Единственная фабричная уборная — дощатая будка над ямой — стояла в нескольких метрах от прядильной и представляла «самую безотрадную картину»: пользовались ею вольно, добросовестный доктор Эрисман описал и её саму, и прилегающую территорию во всех подробностях. Помойной ямы не было: отходы производства и помои вываливали в болотистую низину близ прядильного цеха, остатки краски и серы из красильни стекали в Яузу. Из Яузы же брали воду, в том числе «для стряпни и чая» — колодец на фабрике тоже отсутствовал. «Плохо устроенную» баню топили раз в две недели. Дети мылись бесплатно, остальные за 15 коп. в месяц, рабочие из Ватутино предпочитали мыться дома, однако «рубахи у всех рабочих весьма грязныя»—отметил Эрисман.

Как зарабатывали

Зарабатывали от 5–6 руб. в месяц (женщины и дети) до 25–30 руб. (сдельщики — ткачи и прядильщики). Ткачи из той же суммы оплачивали помощь шпульников и свечи для работы в темноте. За порчу имущества и недовес товара штрафовали.

Зарплата была по большим праздникам (Рождество, Масленица, Пасха), а «чистый расчёт» с вычетом долгов за воду, баню, продовольствие и штрафов проводился в конце рабочего года.
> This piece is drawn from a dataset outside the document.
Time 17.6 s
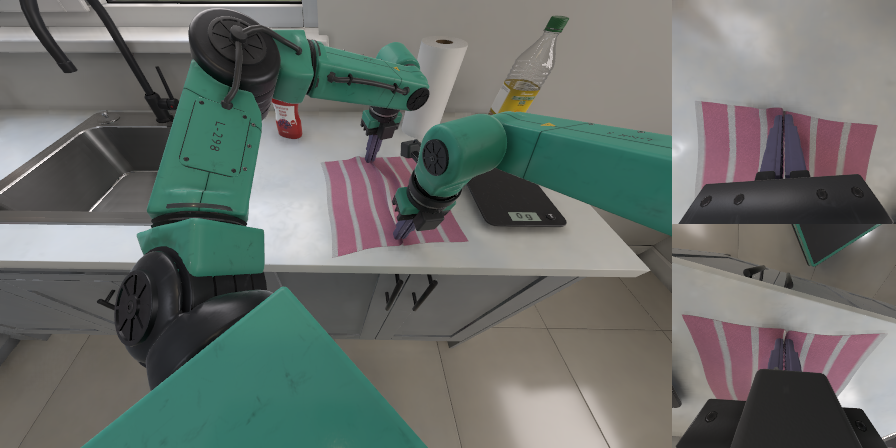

По просьбе рабочего в качестве «милости» хозяин мог выдать до расчёта «получку» — от 10 до 60 коп. или дать рубль-два в долг с процентом.

«Фабричные» крестьяне

Привыкшего к современной гигиене читателя условия труда и жизни на фабрике могут ужаснуть, но для нищих вчерашних крепостных они были в общем и целом привычными — в Московской губернии ещё немало ютилось ветхих изб с земляным полом, топившихся по-чёрному. Жизнь бывала и похуже фабричной, а труд отличался лишь непредсказуемостью результата: урожая порой не хватало и до зимы. 

Рабочие фабрики оставались крестьянами, как должное принимая «правила игры», привычные им с дореформенных времён. Заботу о покупке провизии они охотно возлагали на хозяина, да и сам он утверждал, что «ни один лавочник не согласился бы иметь дело прямо с рабочими». Довольствуясь копеечными «получками» и редким расчётом, регулярно получать заработок не стремились, предпочитали хранить его у фабриканта: в традиционном хозяйстве излишков на продажу не было, и крестьянин с деньгами дела почти не имел. В затруднении крестьянин шёл за помощью к помещику или общине — на фабрике он искал помощи у хозяина или артели.

Неудивительно, что первые фабричные законы конца XIX в. (они лишь едва ограничили или «отеческий» произвол хозяев фабрик и признали за рабочими самые базовые права) отторгались не только фабрикантами старой закалки, но и заметной частью рабочих — для них это был довольно болезненный слом привычного патриархального мира. Ситуация станет меняться лишь в начале XX в. Оборвав общинные корни, «фабричные» крестьяне будут постепенно превращаться в профессиональных рабочих и осознавать себя в новом качестве. Впрочем, фабрика в Ватутино к тому времени уже закроется.